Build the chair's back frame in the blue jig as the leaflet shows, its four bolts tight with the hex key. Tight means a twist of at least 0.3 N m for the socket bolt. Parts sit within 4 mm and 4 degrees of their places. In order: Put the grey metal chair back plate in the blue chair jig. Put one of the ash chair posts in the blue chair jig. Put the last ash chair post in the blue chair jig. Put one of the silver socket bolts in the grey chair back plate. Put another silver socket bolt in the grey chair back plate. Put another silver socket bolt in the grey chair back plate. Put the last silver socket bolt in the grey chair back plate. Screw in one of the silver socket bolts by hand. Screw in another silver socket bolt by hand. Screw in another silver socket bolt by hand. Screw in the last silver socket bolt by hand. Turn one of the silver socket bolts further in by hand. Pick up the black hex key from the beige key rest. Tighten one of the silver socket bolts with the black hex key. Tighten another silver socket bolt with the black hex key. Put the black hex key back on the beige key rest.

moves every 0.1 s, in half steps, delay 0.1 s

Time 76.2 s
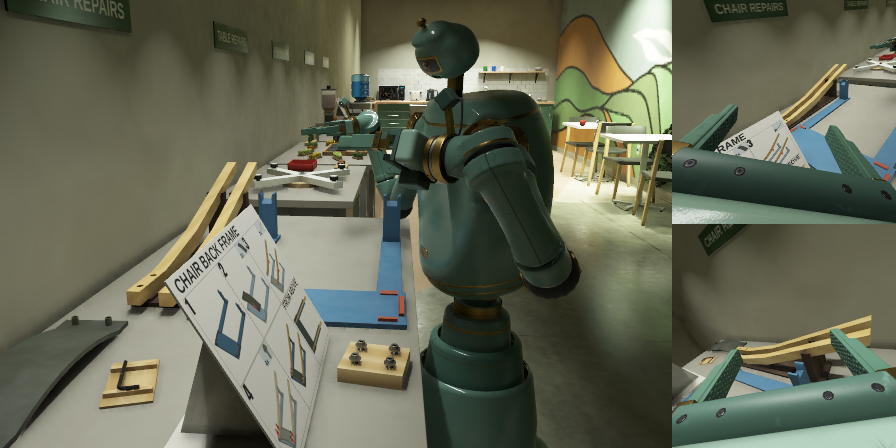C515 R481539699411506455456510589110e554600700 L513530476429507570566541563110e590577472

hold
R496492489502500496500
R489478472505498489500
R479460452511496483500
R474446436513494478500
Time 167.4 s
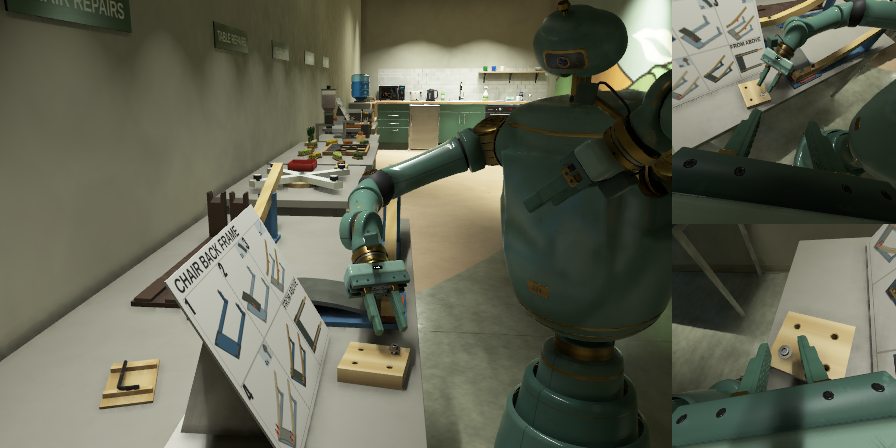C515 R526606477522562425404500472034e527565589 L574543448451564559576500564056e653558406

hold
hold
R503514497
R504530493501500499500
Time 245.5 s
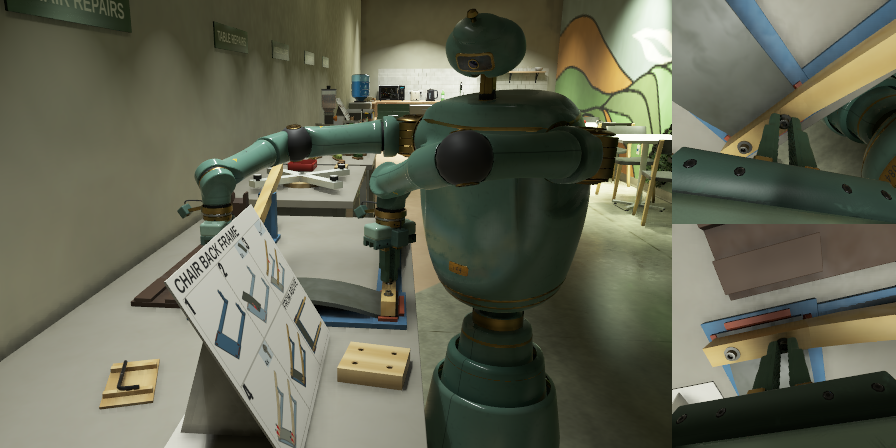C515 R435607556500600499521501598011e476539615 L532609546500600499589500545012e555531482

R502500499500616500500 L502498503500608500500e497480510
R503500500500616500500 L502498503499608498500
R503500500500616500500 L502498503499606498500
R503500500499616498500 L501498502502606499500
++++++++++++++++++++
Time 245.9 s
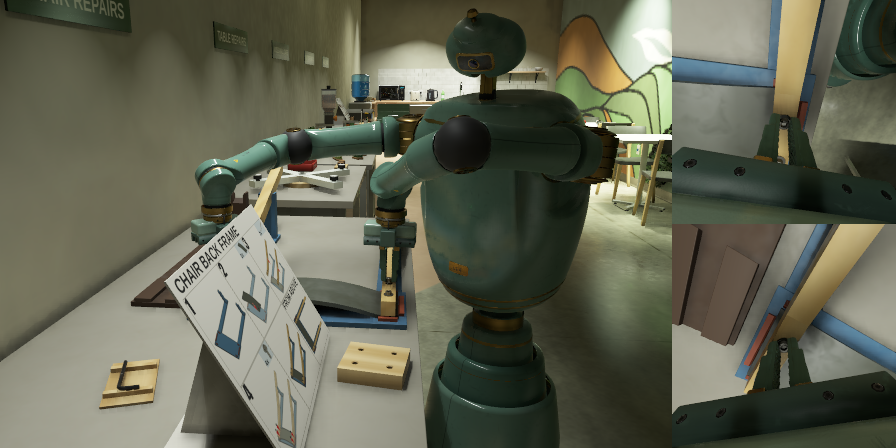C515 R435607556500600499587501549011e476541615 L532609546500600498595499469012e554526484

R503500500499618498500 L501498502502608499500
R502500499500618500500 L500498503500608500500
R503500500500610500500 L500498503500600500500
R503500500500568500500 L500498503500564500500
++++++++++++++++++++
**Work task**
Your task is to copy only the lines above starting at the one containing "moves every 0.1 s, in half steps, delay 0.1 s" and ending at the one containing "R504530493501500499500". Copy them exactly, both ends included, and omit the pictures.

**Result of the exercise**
moves every 0.1 s, in half steps, delay 0.1 s

Time 76.2 s
C515 R481539699411506455456510589110e554600700 L513530476429507570566541563110e590577472

hold
R496492489502500496500
R489478472505498489500
R479460452511496483500
R474446436513494478500
Time 167.4 s
C515 R526606477522562425404500472034e527565589 L574543448451564559576500564056e653558406

hold
hold
R503514497
R504530493501500499500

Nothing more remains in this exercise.